Ridd eventually paid $300 worth of bacteria in Bitcoin.
She was eventually caught after investigators intercepted the virus order and replaced it with a fake package.
FBI agents spent two days watching the UPS store, until they saw Ridd walk in and grab the package.
They followed her to Salt Lake City and arrested her at her workplace.
At first, court documents say, Ridd lied about the package’s contents, claiming it was just coffee beans.
He later changed his story, claiming that the package contained a “biological product that he had ordered online on the dark web to make beer at home in his basement.”

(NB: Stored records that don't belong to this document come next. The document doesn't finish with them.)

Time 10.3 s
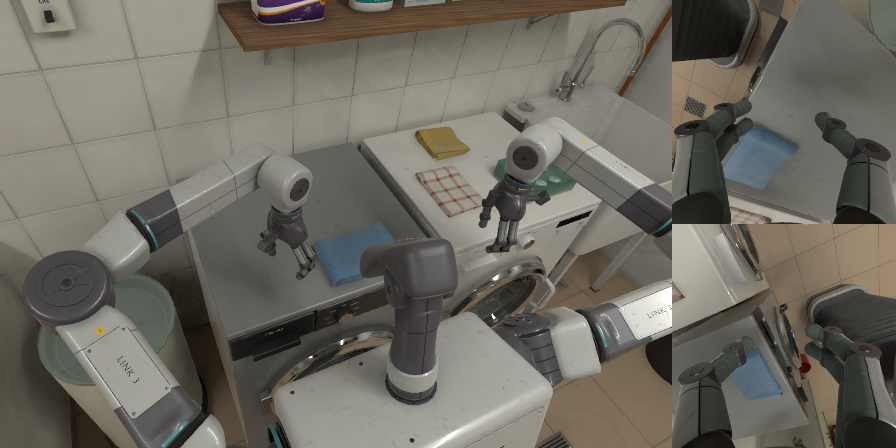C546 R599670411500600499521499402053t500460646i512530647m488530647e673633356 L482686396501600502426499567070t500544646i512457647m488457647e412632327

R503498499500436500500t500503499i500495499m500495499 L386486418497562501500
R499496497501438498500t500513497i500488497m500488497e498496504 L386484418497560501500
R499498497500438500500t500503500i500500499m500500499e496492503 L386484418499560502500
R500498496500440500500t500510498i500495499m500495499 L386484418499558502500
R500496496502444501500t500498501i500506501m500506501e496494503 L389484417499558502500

Ridd later offered another version of events, saying he ordered a strain of staph for “experimental purposes to satisfy a personal curiosity he had stemming from his roommate’s recent exposure to MRSA,” according to court documents.
Still, he said it never occurred to him to use the virus on Rachel.
“No, she’s my best friend and whether we argue or not, she’s been my best friend for 25 years and I love her like a sister,” Ridd said in a tape of the FBI interview that appears in the Netflix series.
He added that he “wouldn’t even know how” to inject the virus.
Ridd’s defense attorney had claimed that Rachel had become verbally abusive, which affected Ridd’s mental health.
But her story came to light after investigators found a used insulin pen with Rachel’s DNA on it outside Ridd’s home, along with a copy of her living will, which Rachel said had gone missing from her safe.
FBI agents then determined that Ridd used the dark web to purchase sedatives such as ketamine, Xanax and insulin injection pens.
At the 2020 sentencing, Rachel told the judge that Ridd stole her life by causing her severe medical problems and constant stress. She said that as she looked at the defendant, she detected no signs of remorse in his eyes, she reported. Deseret News.
“She saw me suffering and she became more serious and made it worse. Instead of one injection of E. coli that made me scream and writhe in pain, she gave me three, but that didn’t kill me,” he said after the hearing.
However, Ridd’s defense attorney, Scott Williams, argued that Rachel had become increasingly verbally abusive, affecting Ridd’s mental health and leading her to believe that her roommate posed a threat to the well-being of her own child.
She said Ridd tried to incapacitate Rachel so she could gain legal guardianship of the special needs child.
“The saddest irony is that she ultimately did what she did out of a twisted sense of desperate concern for the welfare of the child she had come to love and protect,” Williams wrote in the sentencing memo.
“She became furious. She lost control of her thoughts. She went crazy.”